Monday, May 14, 2012

The Main Point

Macroeconomics is complicated and political economy is devilish, so it is easy to get lost in the details.  From time to time, it’s good to come up for air—to remember what the fundamental issue is.  In a way, the debate over structural versus cyclical factors invites us to do just that.

Suppose the current recession/depression is mainly structural.  Suppose it is due to an immense misallocation of capital and labor, a failure to foresee what our economy would really demand in the years ahead.  According to this story, we have trained too many masons and anthropologists and invested in too many building cranes and liberal arts colleges, and it will take years to shift our human and produced resources to more valuable pursuits.  (Actually, I think there continues to be an enormous misallocation of investment, but this will become apparent only when the threat of global warming is taken seriously.)  If the structuralist story is right, the ongoing slump is necessary and unavoidable and will end only when we have fashioned the resources for producing the right stuff.

If the cyclical story is predominately true, however, we have neither the wrong people nor the wrong capital stock.  We have all the ingredients it takes to have a vibrant economy that can fully employ our populations and generate a standard of living that surpasses what we had in the past and that keeps growing further.  But think about it: if we have the wherewithal to resume prosperity, what holds us back?  And why should rational people accept any excuses for policies that delay it?

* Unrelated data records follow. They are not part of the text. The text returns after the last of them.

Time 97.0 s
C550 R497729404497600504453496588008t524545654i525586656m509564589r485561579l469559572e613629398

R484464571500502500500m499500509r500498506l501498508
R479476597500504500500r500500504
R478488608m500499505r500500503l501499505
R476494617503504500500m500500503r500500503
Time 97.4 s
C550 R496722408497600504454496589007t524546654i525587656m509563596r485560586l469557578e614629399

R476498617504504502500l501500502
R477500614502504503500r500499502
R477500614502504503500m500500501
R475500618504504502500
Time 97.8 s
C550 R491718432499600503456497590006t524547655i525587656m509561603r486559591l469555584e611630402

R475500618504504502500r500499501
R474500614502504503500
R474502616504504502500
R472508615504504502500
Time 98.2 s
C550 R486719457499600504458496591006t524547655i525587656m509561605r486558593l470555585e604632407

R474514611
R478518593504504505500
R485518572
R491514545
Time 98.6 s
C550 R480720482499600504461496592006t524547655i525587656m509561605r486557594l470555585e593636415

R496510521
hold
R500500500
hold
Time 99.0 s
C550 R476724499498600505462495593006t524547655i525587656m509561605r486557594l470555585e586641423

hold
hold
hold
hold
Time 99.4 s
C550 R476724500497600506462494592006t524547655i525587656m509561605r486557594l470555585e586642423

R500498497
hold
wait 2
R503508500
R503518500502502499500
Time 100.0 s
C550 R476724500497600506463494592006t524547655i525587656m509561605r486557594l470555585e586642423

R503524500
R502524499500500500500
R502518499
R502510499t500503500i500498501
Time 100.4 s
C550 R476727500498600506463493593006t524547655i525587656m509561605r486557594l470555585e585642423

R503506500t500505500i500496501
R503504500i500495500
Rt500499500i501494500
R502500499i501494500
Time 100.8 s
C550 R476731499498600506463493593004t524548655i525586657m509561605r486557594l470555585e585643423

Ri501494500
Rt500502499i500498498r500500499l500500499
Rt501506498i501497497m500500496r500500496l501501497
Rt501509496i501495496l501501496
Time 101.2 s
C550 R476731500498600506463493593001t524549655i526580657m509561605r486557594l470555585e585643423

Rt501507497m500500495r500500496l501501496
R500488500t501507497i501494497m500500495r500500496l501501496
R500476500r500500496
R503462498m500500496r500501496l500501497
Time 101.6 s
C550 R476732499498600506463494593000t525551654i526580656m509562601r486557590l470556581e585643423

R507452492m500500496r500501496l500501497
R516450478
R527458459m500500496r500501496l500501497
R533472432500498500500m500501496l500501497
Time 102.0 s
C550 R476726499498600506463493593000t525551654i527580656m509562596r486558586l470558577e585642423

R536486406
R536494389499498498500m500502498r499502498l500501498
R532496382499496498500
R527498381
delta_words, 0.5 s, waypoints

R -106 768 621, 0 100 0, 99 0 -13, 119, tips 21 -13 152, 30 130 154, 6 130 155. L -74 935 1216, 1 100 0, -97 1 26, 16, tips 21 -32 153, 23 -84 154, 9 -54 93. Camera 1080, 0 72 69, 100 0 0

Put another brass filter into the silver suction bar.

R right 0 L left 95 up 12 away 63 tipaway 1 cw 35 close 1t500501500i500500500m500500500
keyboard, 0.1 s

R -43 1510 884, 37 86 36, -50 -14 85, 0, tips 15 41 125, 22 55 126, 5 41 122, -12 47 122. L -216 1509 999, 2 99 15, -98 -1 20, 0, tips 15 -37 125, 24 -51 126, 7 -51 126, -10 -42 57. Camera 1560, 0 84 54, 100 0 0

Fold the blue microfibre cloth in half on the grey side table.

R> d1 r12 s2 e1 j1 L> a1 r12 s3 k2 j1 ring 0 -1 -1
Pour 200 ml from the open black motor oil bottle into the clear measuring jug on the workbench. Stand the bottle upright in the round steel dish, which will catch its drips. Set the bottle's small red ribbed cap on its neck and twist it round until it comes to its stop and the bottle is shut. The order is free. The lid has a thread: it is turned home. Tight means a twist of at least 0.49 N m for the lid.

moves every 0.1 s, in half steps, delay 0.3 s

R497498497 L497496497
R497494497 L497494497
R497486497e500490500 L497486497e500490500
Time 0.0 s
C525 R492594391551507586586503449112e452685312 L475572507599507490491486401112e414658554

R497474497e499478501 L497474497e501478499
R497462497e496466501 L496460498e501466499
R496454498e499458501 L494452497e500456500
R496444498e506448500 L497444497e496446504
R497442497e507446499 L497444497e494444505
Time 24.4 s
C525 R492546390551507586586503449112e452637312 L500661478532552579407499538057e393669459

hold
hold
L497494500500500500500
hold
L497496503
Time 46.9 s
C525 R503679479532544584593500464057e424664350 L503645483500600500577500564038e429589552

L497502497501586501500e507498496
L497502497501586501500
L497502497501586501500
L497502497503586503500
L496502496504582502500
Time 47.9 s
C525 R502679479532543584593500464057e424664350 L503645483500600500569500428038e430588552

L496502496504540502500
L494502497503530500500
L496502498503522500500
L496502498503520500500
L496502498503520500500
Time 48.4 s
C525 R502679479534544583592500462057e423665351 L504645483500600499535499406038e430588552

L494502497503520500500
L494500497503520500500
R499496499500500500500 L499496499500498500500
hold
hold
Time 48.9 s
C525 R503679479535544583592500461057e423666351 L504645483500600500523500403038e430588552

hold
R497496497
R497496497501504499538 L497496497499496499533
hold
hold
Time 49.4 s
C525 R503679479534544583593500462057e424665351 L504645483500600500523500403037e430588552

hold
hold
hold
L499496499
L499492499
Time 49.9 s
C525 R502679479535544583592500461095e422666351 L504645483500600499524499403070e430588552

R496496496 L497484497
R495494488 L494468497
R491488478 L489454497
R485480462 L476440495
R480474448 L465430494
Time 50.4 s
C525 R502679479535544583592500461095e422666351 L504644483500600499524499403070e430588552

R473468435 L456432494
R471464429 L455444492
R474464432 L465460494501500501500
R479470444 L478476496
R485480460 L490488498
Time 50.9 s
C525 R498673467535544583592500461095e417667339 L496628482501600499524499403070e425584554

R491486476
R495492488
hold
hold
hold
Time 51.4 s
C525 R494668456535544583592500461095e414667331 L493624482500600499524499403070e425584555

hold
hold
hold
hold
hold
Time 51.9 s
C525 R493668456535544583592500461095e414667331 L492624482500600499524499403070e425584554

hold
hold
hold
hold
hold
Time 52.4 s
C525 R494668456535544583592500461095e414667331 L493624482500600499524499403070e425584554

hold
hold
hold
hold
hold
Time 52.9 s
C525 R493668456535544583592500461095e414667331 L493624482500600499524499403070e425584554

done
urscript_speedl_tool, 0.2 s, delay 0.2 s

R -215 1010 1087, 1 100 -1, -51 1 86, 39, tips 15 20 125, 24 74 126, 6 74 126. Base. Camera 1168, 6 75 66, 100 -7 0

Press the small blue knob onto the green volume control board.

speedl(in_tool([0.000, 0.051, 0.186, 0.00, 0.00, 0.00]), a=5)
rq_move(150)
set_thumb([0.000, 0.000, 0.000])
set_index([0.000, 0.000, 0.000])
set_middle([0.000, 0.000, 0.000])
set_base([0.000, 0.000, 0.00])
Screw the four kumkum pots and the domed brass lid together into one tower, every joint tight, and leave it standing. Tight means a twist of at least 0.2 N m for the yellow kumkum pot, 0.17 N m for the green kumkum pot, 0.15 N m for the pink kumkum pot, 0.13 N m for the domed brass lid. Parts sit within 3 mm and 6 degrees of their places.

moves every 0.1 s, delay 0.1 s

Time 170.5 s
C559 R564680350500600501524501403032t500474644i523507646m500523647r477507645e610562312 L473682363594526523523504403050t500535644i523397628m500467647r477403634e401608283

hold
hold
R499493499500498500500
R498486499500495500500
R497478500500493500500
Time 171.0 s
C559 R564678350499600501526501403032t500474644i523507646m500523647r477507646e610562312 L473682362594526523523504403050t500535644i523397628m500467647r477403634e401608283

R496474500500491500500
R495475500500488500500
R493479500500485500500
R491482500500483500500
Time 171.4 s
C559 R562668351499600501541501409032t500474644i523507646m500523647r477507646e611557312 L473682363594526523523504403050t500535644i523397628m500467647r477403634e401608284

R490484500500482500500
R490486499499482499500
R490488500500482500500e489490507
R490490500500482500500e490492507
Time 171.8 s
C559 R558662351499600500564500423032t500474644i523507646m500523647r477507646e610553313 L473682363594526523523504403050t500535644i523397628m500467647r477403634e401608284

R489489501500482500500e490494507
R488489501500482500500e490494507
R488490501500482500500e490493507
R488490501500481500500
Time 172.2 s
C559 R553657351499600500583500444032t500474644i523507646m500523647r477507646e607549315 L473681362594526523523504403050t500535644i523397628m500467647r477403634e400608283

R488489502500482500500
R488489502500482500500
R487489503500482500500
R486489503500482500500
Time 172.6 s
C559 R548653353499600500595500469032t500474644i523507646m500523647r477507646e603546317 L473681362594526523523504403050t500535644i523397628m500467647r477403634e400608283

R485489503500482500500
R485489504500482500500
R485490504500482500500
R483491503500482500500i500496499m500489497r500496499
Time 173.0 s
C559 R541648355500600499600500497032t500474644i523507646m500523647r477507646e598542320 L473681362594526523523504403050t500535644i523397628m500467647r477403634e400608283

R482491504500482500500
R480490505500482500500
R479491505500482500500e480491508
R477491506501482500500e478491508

Repeat: we have everything we need, right now, to restart our economies.  All the unemployment, the hardship, the lost opportunities are unnecessary.  That’s the main point.

The secondary point is about the why.  There are ultimately two reasons why economies like ours get stuck in a cyclical rut.  The first is that there is a reinforcing cycle of insufficient demand and insufficient investment.  This is where standard countercyclical policy comes in: through fiscal deficits the government increases demand on its own initiative, and through monetary easing an impetus is added to investment.  We are near the limit of what easing can do (diminishing returns to the QE’s), but not anywhere near the limit of fiscal expansion.

The second reason arises in balance sheet recessions: too much private borrowing has taken place, debtors find it difficult to sustain debt service, and both debtors and creditors retrench.  In this case, which is ours, the essential problem is that fulfillment of claims on wealth—both credit claims and equity claims on debt-related assets—interferes with the conditions required for restarting growth.  In other words, the shadow of past wealth creation is depriving new wealth creation of sunlight.  While respecting wealth claims is desirable during normal times, since it supports long-term planning, there come episodes in which a choice must be made between the past and the future.  This is such a time.  Wealth claims need to be trimmed, quickly and sufficiently, in order to reduce leverage and permit economies to return to growth.  We shouldn’t forget the main point, which is that economic growth produces the stuff of which real wealth is made, while satisfying the claims inherited from yesterday only allocates this stuff.  (And in a slumping economy the claims can’t be honored anyway.)

If you accept the cyclical story, and the evidence certainly weighs in its favor, you should not accept another month, much less year after year, of excuses for austerity.